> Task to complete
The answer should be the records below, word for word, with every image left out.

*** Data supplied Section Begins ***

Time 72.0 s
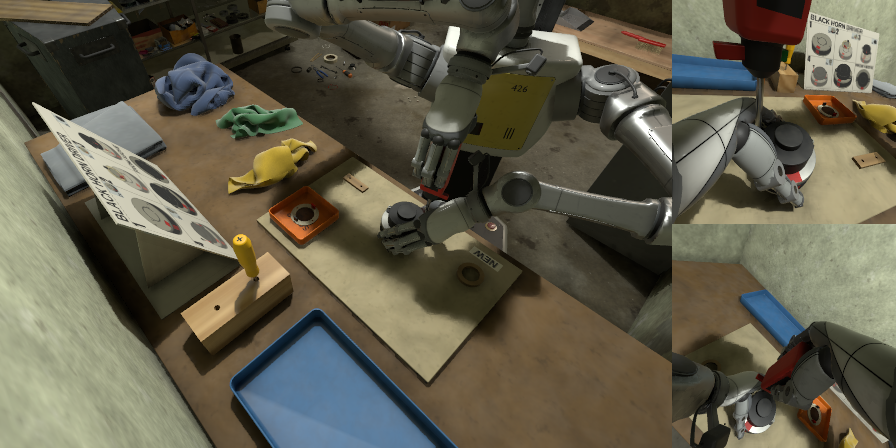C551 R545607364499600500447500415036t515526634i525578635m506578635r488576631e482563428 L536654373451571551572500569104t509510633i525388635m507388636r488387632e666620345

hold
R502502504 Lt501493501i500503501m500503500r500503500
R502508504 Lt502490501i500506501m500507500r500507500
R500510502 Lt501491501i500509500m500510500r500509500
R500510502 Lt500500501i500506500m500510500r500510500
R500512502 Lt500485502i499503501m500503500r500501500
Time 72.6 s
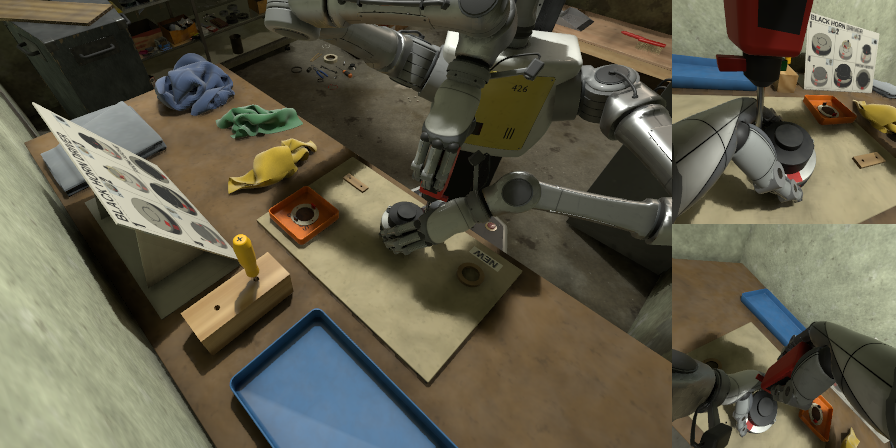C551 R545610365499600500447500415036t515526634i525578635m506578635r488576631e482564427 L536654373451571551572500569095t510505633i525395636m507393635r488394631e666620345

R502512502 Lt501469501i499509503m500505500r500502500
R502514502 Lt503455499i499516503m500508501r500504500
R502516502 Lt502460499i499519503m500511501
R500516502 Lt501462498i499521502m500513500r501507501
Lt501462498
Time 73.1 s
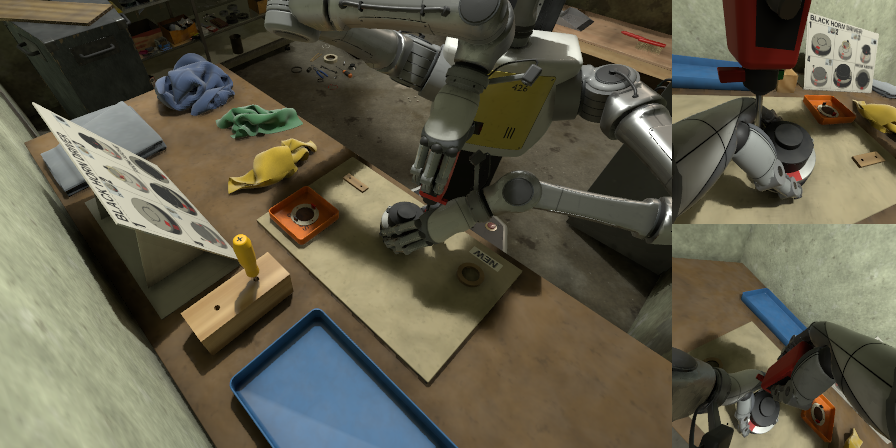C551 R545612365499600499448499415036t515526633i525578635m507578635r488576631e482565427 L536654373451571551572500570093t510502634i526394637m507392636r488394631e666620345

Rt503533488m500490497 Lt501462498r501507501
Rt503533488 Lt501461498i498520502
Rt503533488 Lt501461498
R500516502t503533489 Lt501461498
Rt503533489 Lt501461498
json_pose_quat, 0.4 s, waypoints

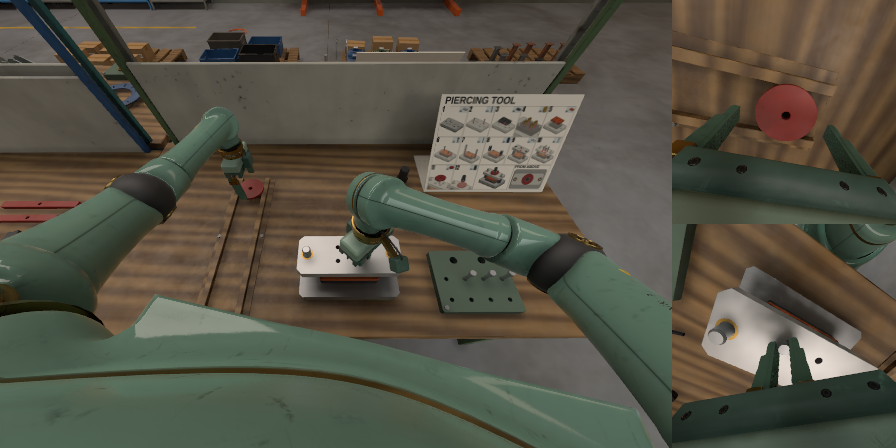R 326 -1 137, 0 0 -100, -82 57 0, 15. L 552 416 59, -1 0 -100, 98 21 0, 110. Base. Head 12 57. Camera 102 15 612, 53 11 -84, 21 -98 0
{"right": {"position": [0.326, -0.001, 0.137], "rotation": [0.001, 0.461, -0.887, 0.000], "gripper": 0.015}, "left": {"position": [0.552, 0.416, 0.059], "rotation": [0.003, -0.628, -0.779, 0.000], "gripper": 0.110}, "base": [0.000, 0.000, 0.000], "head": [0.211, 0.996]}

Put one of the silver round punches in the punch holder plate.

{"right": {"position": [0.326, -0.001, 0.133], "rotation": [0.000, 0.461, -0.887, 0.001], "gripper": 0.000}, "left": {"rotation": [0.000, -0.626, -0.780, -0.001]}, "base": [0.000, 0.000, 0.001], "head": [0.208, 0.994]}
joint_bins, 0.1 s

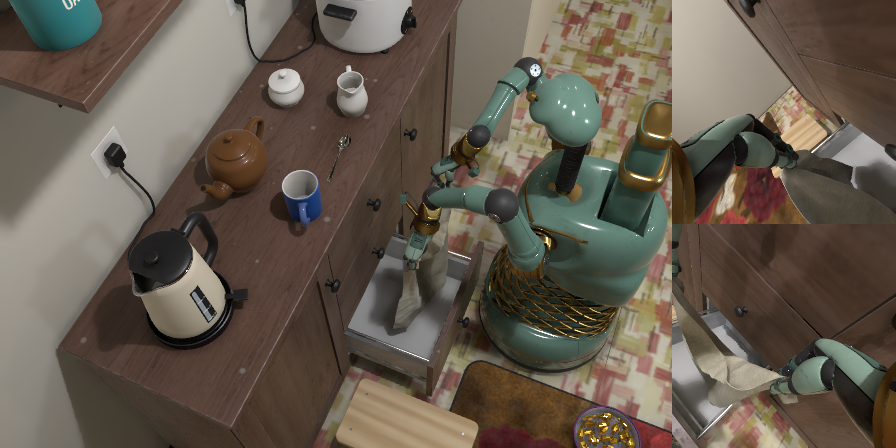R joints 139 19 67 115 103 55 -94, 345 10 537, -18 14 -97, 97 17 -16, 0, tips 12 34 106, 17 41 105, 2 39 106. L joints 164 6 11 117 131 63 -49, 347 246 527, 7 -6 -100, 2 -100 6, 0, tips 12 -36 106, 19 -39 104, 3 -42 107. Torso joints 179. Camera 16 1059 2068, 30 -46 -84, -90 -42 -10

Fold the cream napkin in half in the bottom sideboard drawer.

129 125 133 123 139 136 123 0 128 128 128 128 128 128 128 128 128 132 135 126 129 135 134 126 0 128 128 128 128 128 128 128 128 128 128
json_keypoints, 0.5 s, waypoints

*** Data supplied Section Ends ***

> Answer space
Time 72.0 s
C551 R545607364499600500447500415036t515526634i525578635m506578635r488576631e482563428 L536654373451571551572500569104t509510633i525388635m507388636r488387632e666620345

hold
R502502504 Lt501493501i500503501m500503500r500503500
R502508504 Lt502490501i500506501m500507500r500507500
R500510502 Lt501491501i500509500m500510500r500509500
R500510502 Lt500500501i500506500m500510500r500510500
R500512502 Lt500485502i499503501m500503500r500501500
Time 72.6 s
C551 R545610365499600500447500415036t515526634i525578635m506578635r488576631e482564427 L536654373451571551572500569095t510505633i525395636m507393635r488394631e666620345

R502512502 Lt501469501i499509503m500505500r500502500
R502514502 Lt503455499i499516503m500508501r500504500
R502516502 Lt502460499i499519503m500511501
R500516502 Lt501462498i499521502m500513500r501507501
Lt501462498
Time 73.1 s
C551 R545612365499600499448499415036t515526633i525578635m507578635r488576631e482565427 L536654373451571551572500570093t510502634i526394637m507392636r488394631e666620345

Rt503533488m500490497 Lt501462498r501507501
Rt503533488 Lt501461498i498520502
Rt503533488 Lt501461498
R500516502t503533489 Lt501461498
Rt503533489 Lt501461498
json_pose_quat, 0.4 s, waypoints

R 326 -1 137, 0 0 -100, -82 57 0, 15. L 552 416 59, -1 0 -100, 98 21 0, 110. Base. Head 12 57. Camera 102 15 612, 53 11 -84, 21 -98 0
{"right": {"position": [0.326, -0.001, 0.137], "rotation": [0.001, 0.461, -0.887, 0.000], "gripper": 0.015}, "left": {"position": [0.552, 0.416, 0.059], "rotation": [0.003, -0.628, -0.779, 0.000], "gripper": 0.110}, "base": [0.000, 0.000, 0.000], "head": [0.211, 0.996]}

Put one of the silver round punches in the punch holder plate.

{"right": {"position": [0.326, -0.001, 0.133], "rotation": [0.000, 0.461, -0.887, 0.001], "gripper": 0.000}, "left": {"rotation": [0.000, -0.626, -0.780, -0.001]}, "base": [0.000, 0.000, 0.001], "head": [0.208, 0.994]}
joint_bins, 0.1 s

R joints 139 19 67 115 103 55 -94, 345 10 537, -18 14 -97, 97 17 -16, 0, tips 12 34 106, 17 41 105, 2 39 106. L joints 164 6 11 117 131 63 -49, 347 246 527, 7 -6 -100, 2 -100 6, 0, tips 12 -36 106, 19 -39 104, 3 -42 107. Torso joints 179. Camera 16 1059 2068, 30 -46 -84, -90 -42 -10

Fold the cream napkin in half in the bottom sideboard drawer.

129 125 133 123 139 136 123 0 128 128 128 128 128 128 128 128 128 132 135 126 129 135 134 126 0 128 128 128 128 128 128 128 128 128 128
json_keypoints, 0.5 s, waypoints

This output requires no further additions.